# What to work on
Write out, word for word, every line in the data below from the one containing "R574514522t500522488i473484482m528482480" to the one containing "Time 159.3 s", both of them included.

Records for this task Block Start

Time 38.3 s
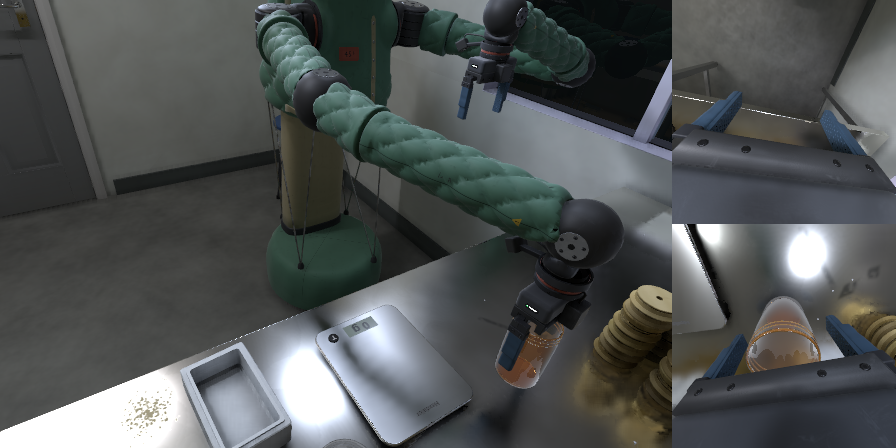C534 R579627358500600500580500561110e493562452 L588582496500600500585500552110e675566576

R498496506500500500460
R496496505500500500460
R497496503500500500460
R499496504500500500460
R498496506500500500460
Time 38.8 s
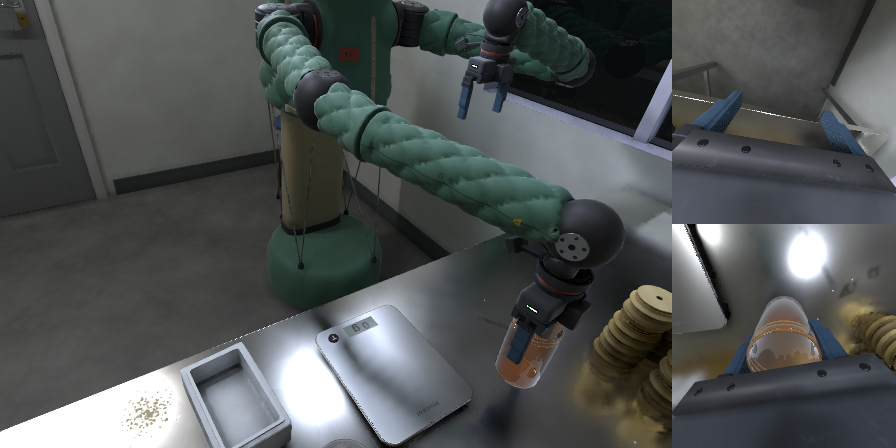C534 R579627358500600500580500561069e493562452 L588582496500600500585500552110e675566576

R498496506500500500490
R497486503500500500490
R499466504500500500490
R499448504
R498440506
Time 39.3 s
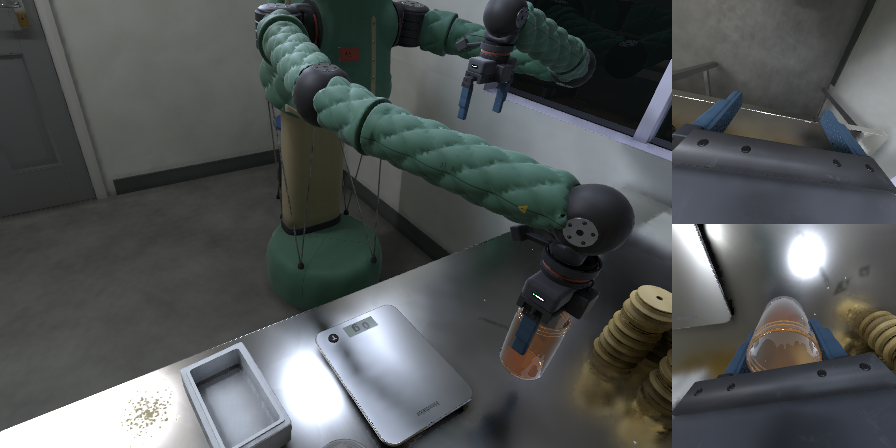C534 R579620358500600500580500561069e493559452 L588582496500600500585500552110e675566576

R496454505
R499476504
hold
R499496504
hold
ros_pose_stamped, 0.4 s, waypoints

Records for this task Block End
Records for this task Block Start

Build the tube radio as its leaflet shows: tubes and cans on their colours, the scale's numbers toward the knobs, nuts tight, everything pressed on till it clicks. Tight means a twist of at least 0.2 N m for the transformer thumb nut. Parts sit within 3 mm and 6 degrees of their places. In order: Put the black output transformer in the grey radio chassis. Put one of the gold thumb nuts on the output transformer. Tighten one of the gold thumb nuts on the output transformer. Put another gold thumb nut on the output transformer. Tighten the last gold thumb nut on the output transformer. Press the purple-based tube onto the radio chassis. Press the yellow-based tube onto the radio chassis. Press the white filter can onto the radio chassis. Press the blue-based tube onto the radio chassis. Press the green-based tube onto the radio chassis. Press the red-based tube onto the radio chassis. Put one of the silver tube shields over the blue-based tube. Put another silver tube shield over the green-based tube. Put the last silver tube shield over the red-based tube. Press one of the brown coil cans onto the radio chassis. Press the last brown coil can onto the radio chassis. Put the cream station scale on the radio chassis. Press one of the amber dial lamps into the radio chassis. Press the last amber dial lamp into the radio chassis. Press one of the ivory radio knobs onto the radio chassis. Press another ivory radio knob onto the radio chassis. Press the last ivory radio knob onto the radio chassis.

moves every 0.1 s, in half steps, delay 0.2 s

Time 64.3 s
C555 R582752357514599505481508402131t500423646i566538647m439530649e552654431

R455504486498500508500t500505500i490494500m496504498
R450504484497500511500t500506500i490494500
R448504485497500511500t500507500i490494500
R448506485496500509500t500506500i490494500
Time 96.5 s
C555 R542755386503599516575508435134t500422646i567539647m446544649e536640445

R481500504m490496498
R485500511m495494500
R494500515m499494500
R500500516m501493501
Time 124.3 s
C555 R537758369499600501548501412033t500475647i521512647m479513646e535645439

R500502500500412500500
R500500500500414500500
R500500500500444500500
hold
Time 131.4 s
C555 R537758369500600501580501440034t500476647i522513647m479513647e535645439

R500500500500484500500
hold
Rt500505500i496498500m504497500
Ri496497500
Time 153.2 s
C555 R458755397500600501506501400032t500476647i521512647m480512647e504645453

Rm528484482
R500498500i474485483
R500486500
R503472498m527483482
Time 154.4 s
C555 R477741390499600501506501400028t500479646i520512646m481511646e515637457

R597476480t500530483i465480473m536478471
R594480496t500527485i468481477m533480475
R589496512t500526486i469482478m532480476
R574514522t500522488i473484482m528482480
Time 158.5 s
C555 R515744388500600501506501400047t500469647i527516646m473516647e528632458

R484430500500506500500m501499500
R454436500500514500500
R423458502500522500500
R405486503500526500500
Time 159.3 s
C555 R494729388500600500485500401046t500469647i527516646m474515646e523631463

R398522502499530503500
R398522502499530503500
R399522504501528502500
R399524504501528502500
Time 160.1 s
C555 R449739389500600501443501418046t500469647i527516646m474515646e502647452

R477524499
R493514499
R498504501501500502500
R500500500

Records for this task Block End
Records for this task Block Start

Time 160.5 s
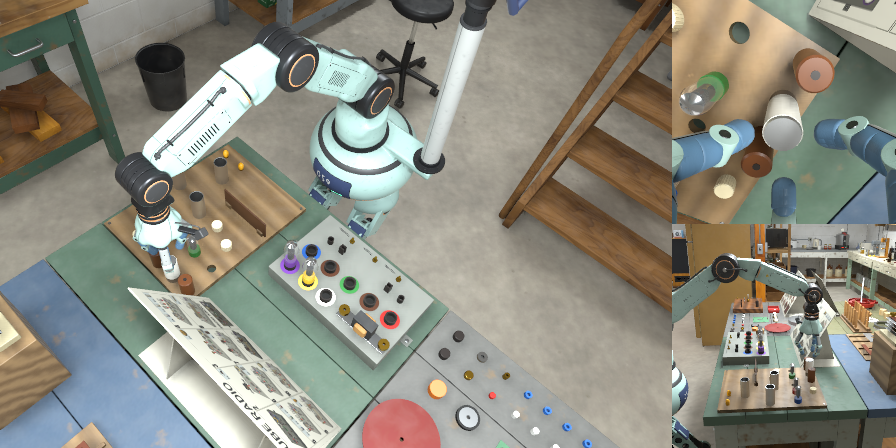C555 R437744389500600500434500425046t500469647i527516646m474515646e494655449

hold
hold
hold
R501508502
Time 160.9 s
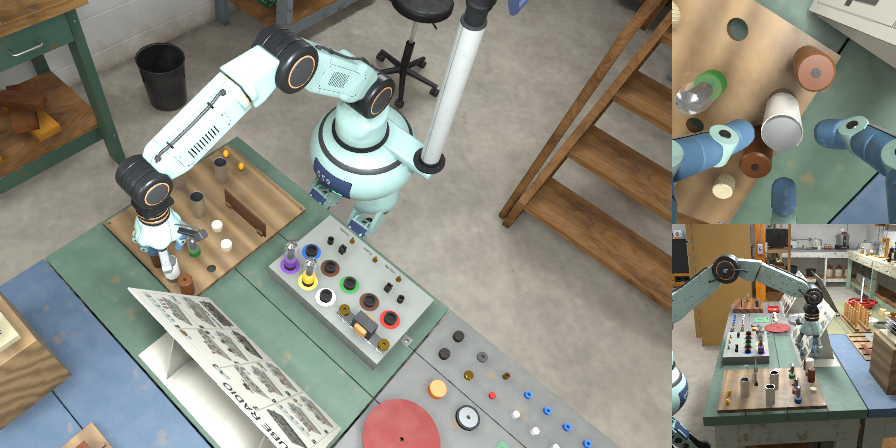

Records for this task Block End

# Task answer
R574514522t500522488i473484482m528482480
Time 158.5 s
C555 R515744388500600501506501400047t500469647i527516646m473516647e528632458

R484430500500506500500m501499500
R454436500500514500500
R423458502500522500500
R405486503500526500500
Time 159.3 s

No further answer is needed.